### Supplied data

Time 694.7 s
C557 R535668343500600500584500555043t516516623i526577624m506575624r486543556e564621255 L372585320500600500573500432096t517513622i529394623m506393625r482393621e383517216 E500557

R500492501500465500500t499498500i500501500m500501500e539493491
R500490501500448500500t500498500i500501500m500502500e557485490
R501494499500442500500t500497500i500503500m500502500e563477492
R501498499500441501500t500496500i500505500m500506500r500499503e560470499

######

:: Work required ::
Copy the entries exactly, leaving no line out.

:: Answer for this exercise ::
Time 694.7 s
C557 R535668343500600500584500555043t516516623i526577624m506575624r486543556e564621255 L372585320500600500573500432096t517513622i529394623m506393625r482393621e383517216 E500557

R500492501500465500500t499498500i500501500m500501500e539493491
R500490501500448500500t500498500i500501500m500502500e557485490
R501494499500442500500t500497500i500503500m500502500e563477492
R501498499500441501500t500496500i500505500m500506500r500499503e560470499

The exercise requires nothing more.